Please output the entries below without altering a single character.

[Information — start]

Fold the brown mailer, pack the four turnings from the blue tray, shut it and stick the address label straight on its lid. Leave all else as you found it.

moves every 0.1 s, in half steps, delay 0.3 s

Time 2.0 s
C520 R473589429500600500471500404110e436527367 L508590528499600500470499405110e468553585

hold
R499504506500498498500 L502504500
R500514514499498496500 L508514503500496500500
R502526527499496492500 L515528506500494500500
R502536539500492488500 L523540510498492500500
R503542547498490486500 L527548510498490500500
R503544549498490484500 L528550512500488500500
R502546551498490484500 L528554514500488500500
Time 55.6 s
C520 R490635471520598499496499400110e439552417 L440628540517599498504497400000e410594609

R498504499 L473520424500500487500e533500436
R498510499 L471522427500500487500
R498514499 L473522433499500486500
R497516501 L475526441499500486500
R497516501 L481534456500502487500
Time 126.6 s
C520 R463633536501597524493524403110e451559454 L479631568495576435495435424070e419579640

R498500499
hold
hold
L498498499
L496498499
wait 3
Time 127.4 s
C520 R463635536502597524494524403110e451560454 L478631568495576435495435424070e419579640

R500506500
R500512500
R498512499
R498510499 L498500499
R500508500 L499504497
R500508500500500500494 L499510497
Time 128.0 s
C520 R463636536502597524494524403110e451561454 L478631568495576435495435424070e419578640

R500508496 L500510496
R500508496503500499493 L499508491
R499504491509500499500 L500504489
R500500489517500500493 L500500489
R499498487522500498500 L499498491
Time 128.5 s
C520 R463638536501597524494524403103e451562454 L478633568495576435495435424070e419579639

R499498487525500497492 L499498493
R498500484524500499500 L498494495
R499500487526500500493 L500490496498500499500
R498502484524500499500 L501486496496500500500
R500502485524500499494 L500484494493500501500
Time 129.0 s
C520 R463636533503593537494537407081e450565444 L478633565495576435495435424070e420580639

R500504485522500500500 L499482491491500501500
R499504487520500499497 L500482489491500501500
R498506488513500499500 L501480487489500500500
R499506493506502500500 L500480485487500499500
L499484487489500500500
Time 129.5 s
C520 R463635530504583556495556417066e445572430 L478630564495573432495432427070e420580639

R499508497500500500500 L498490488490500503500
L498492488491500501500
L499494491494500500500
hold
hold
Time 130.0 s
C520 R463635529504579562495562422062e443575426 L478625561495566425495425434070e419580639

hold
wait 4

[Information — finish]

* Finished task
Fold the brown mailer, pack the four turnings from the blue tray, shut it and stick the address label straight on its lid. Leave all else as you found it.

moves every 0.1 s, in half steps, delay 0.3 s

Time 2.0 s
C520 R473589429500600500471500404110e436527367 L508590528499600500470499405110e468553585

hold
R499504506500498498500 L502504500
R500514514499498496500 L508514503500496500500
R502526527499496492500 L515528506500494500500
R502536539500492488500 L523540510498492500500
R503542547498490486500 L527548510498490500500
R503544549498490484500 L528550512500488500500
R502546551498490484500 L528554514500488500500
Time 55.6 s
C520 R490635471520598499496499400110e439552417 L440628540517599498504497400000e410594609

R498504499 L473520424500500487500e533500436
R498510499 L471522427500500487500
R498514499 L473522433499500486500
R497516501 L475526441499500486500
R497516501 L481534456500502487500
Time 126.6 s
C520 R463633536501597524493524403110e451559454 L479631568495576435495435424070e419579640

R498500499
hold
hold
L498498499
L496498499
wait 3
Time 127.4 s
C520 R463635536502597524494524403110e451560454 L478631568495576435495435424070e419579640

R500506500
R500512500
R498512499
R498510499 L498500499
R500508500 L499504497
R500508500500500500494 L499510497
Time 128.0 s
C520 R463636536502597524494524403110e451561454 L478631568495576435495435424070e419578640

R500508496 L500510496
R500508496503500499493 L499508491
R499504491509500499500 L500504489
R500500489517500500493 L500500489
R499498487522500498500 L499498491
Time 128.5 s
C520 R463638536501597524494524403103e451562454 L478633568495576435495435424070e419579639

R499498487525500497492 L499498493
R498500484524500499500 L498494495
R499500487526500500493 L500490496498500499500
R498502484524500499500 L501486496496500500500
R500502485524500499494 L500484494493500501500
Time 129.0 s
C520 R463636533503593537494537407081e450565444 L478633565495576435495435424070e420580639

R500504485522500500500 L499482491491500501500
R499504487520500499497 L500482489491500501500
R498506488513500499500 L501480487489500500500
R499506493506502500500 L500480485487500499500
L499484487489500500500
Time 129.5 s
C520 R463635530504583556495556417066e445572430 L478630564495573432495432427070e420580639

R499508497500500500500 L498490488490500503500
L498492488491500501500
L499494491494500500500
hold
hold
Time 130.0 s
C520 R463635529504579562495562422062e443575426 L478625561495566425495425434070e419580639

hold
wait 4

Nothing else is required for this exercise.